To fly 1-way back to US (Miami) from Lyon in July, is it better to start in Lyon, or take the TGV to Marseilles or Paris? Or get to Geneva and go from there?
I guess you just have to check all of the airline sites to see. No telling.
Are there direct flights from Lyon to the USA and if so, where in the USA?
As a former Lyon resident, and as one who made several trips for business purposes between the U.S. and France before moving to France, I believe you will find the better choice will be for you to take the train (TGV) from Lyon Part-Dieu to CDG and then to leave from there.
Have you already bought a one-way ticket to Europe? If not, you may save money by purchasing a multi-city (open-jaw) ticket from Miami to your initial destination and back from Lyon/Paris/wherever to Miami.

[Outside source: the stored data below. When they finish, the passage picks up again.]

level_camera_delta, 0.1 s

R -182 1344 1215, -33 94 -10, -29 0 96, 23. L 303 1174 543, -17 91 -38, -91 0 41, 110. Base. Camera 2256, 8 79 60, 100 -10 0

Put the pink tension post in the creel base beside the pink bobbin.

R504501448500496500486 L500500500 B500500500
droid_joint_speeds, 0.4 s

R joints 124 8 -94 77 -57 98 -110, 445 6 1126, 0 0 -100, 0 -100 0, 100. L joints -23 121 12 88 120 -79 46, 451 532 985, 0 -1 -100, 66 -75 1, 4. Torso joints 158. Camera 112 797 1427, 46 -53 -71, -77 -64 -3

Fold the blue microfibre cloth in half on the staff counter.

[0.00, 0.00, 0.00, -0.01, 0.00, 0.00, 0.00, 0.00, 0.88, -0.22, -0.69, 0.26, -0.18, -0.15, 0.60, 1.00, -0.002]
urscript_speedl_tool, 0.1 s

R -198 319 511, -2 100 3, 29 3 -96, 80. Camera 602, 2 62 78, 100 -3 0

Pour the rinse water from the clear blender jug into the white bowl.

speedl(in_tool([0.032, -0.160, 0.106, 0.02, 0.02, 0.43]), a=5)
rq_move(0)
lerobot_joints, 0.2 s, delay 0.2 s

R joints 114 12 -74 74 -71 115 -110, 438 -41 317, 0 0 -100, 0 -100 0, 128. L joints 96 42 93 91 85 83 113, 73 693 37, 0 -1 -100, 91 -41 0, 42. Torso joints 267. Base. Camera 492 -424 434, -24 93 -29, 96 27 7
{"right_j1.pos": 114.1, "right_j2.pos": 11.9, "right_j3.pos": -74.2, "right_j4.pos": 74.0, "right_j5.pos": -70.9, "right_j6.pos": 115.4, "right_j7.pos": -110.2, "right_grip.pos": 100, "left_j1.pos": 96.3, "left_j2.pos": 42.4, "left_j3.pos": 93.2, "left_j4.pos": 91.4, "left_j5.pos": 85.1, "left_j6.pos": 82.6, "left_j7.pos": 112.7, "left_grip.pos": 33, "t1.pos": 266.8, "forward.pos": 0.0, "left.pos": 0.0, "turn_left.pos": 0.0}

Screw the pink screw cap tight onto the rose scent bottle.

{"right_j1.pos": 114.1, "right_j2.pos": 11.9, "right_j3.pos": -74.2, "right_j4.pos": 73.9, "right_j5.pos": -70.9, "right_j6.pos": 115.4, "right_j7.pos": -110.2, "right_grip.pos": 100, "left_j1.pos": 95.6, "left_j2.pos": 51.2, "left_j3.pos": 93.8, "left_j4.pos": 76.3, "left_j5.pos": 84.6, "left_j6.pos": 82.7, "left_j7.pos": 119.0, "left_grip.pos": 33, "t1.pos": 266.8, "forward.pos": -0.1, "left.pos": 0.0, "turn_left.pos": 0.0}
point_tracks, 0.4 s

Two one-way tickets are likely to cost more.
To reiterate, it's smart financially to use a multi-city search function to assemble the entire itinerary. There is train service from Charles de Gaulle airport to Lyon but you may be able to get an easy flight connection that's faster and cheaper. Same situation for the return. Marseille, for instance, is a convenient airport but you will have to get up early in the morning to make a connection through an international gateway such as Paris. Returning to Paris by train, however, will effectively remove a day from your visit. Buying one-way tickets is costly and puts more stress on airport transfers. Best search tool, although it doesn't sell tickets:
http://matrix.itasoftware.com/
My family did exactly as K advises above last summer and took the direct train from Lyon to deGaulle. We left early, which saved us some grief because the train was delayed, I think because of a labor dispute.

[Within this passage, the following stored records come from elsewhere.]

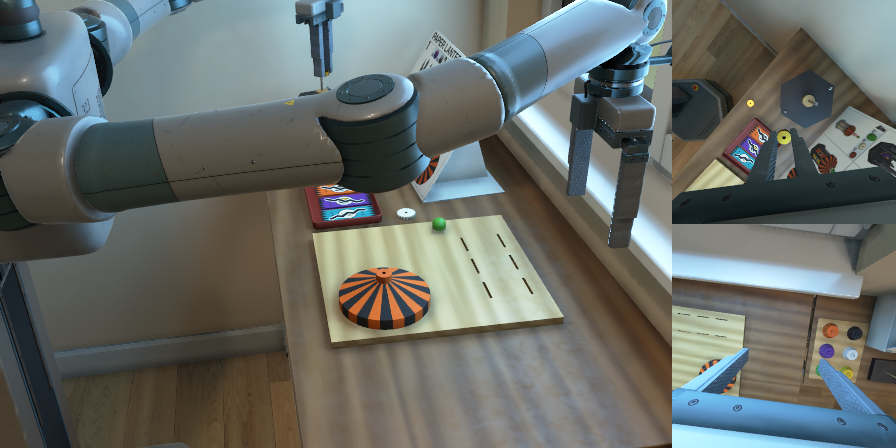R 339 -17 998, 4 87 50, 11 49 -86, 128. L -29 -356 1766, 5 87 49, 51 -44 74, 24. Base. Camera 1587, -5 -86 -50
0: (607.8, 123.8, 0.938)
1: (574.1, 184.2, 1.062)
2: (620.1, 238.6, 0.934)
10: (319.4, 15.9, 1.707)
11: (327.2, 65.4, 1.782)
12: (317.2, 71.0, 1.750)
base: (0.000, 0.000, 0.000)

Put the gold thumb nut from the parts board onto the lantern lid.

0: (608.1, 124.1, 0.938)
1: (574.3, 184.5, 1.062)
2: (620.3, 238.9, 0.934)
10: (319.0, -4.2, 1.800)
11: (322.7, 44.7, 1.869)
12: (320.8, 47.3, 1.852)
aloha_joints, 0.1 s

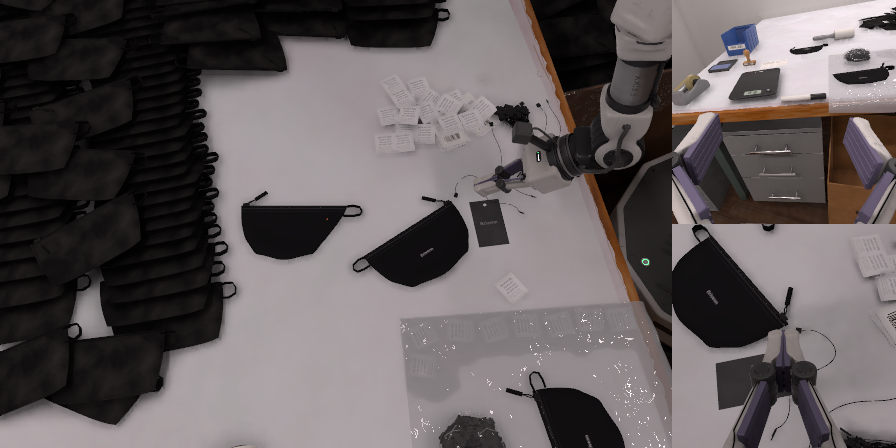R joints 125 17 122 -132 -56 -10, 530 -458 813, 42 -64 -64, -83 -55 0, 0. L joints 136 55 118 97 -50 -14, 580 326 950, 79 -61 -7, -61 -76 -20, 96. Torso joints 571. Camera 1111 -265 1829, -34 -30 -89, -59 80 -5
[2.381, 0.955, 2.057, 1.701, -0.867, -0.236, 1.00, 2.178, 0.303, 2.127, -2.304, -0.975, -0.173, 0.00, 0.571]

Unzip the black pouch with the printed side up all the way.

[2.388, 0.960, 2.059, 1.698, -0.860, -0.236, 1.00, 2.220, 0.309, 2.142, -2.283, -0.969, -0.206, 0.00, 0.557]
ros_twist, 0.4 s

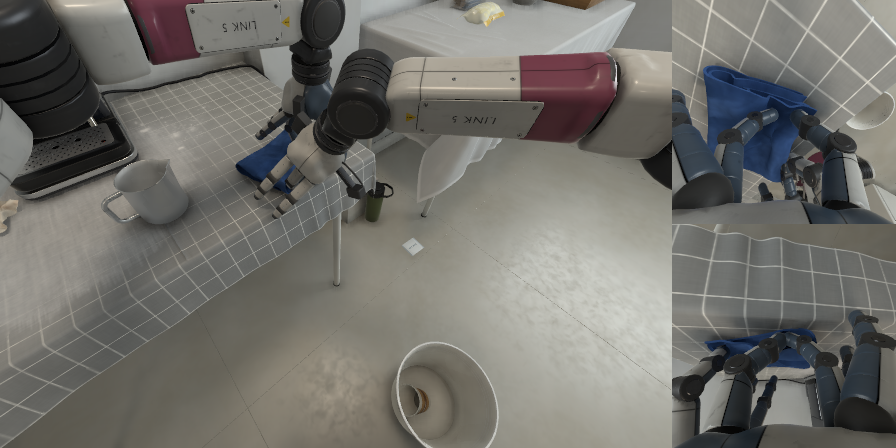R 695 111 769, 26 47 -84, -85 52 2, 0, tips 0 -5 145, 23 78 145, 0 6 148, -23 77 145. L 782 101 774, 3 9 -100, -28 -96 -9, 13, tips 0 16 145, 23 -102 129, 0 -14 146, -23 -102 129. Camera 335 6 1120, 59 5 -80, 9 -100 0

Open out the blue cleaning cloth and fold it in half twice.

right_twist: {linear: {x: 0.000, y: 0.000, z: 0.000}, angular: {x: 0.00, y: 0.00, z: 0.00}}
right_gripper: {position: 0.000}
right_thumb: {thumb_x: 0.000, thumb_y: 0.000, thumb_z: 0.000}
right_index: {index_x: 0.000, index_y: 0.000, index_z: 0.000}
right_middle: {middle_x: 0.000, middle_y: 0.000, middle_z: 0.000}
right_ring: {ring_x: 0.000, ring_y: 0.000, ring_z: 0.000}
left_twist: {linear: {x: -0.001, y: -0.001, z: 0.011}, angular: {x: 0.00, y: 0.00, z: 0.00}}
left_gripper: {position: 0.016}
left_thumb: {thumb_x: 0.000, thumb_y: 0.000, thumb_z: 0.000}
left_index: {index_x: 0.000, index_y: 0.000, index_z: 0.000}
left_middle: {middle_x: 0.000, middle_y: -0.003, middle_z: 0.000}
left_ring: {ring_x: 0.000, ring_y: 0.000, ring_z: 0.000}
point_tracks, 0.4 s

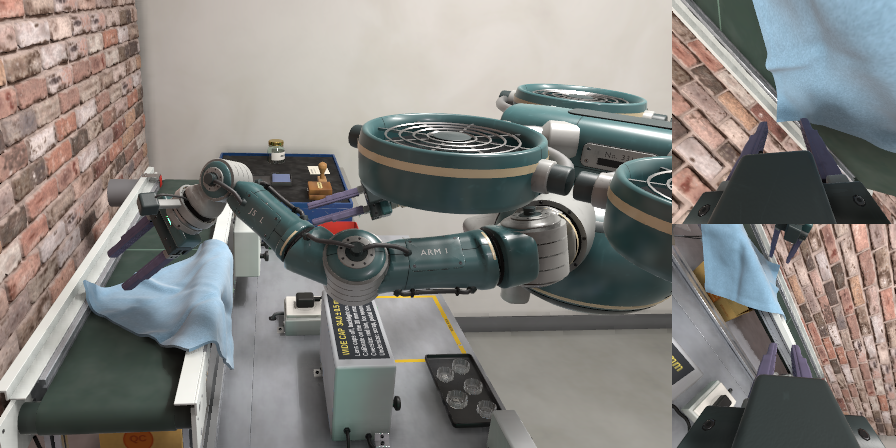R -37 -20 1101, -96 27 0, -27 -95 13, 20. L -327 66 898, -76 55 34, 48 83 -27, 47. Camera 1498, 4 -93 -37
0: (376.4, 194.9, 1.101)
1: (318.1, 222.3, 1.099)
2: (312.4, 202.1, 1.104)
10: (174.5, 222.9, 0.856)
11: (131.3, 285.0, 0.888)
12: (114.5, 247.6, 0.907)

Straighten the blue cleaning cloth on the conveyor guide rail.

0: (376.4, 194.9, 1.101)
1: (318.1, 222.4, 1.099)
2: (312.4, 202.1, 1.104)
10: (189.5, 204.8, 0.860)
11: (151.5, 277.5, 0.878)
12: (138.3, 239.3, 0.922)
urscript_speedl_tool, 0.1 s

On this forum, the strategy of taking a long-distance train to an airport sometimes comes in for criticism, in that if the train does not run you will miss your flight. I think there is some validity to this, though the odds are good, and that everyone should weigh his or her own tolerance for risk.
The Lyon train runs something like hourly.
One way tickets on trans atlantic flights are costly; this is not necessarily true of domestic flights and the legacy airlines are beginning to compete here. I recently booked 3 flights in the US for a triangular trip and did better booking one ways with three different airlines. But internationally an open jaw ticket is always cheaper than booking a similar trip in one way segments. Multi-city bookings tht include domestic flights in Europe may or may not be cheaper than booking the open jaw round trip from the US and then adding budget airlines flights within Europe. We have found the later to be more cost effective e.g. Into Paris and out of Madrid on one ticket but a flight from Paris to Seville on a separate one way budget airline.
I would never take a train the day of a flight. You need to be in the city of a high stakes departure the night before. The cost is enormous for missing that flight. YOu lose the cost of the ticket and then have to rebook a one way. Travel insurance often does not cover this kind of fail. I have been on a train that came in 5 hours late to Paris and someone here noted a labor dispute on their trip. Too risky
Thanks to all of you who have replied so far. I know that 1-way tickets are way too costly. My trip will be multi-city, with Rome or Milan as my European entry point, and I will buy my tickets that way, but I wanted to find out the best way to return to the US from Lyon, which is my last destination in Europe for this trip.
And if any of you care to respond further, I see that Geneva might possibly be another gateway for the return to the US, if any of you have done it that way.
If you go to Air France's website and look for flights from "Lyon," it will include trips that start at Lyon's airport (code LYS) and trips that start at Lyon's Part-Dieu train station (code XYD). The train goes to CDG, where you pick up a flight. The advantage of booking the train as a segment of your total flight is that it is then under the same rules as booking a single air ticket; if there is a problem with the train that causes you to miss the flight, Air France is responsible for putting you on another flight. Details of this here: http://www.airfrance.us/US/en/common/resainfovol/avion_train/reservation_avion_train_tgvair_airfrance.htm
Geneva, like Marseille and Lyon, doesn't have nonstops back to Miami. Unless you want a lot of changes or can save a fortune by taking them, look to fly from Lyon to Miami on one ticket, with one change (either flight from LYS to somewhere to MIA, or train from XYD to CDG, followed by flight to MIA).
When I punch this into matrix.itasoftware.com, I get one stop flights via Lisbon on TAP for $1084. Into Milan and out of Lyon. WOW is cheaper, but the flight times are terrible.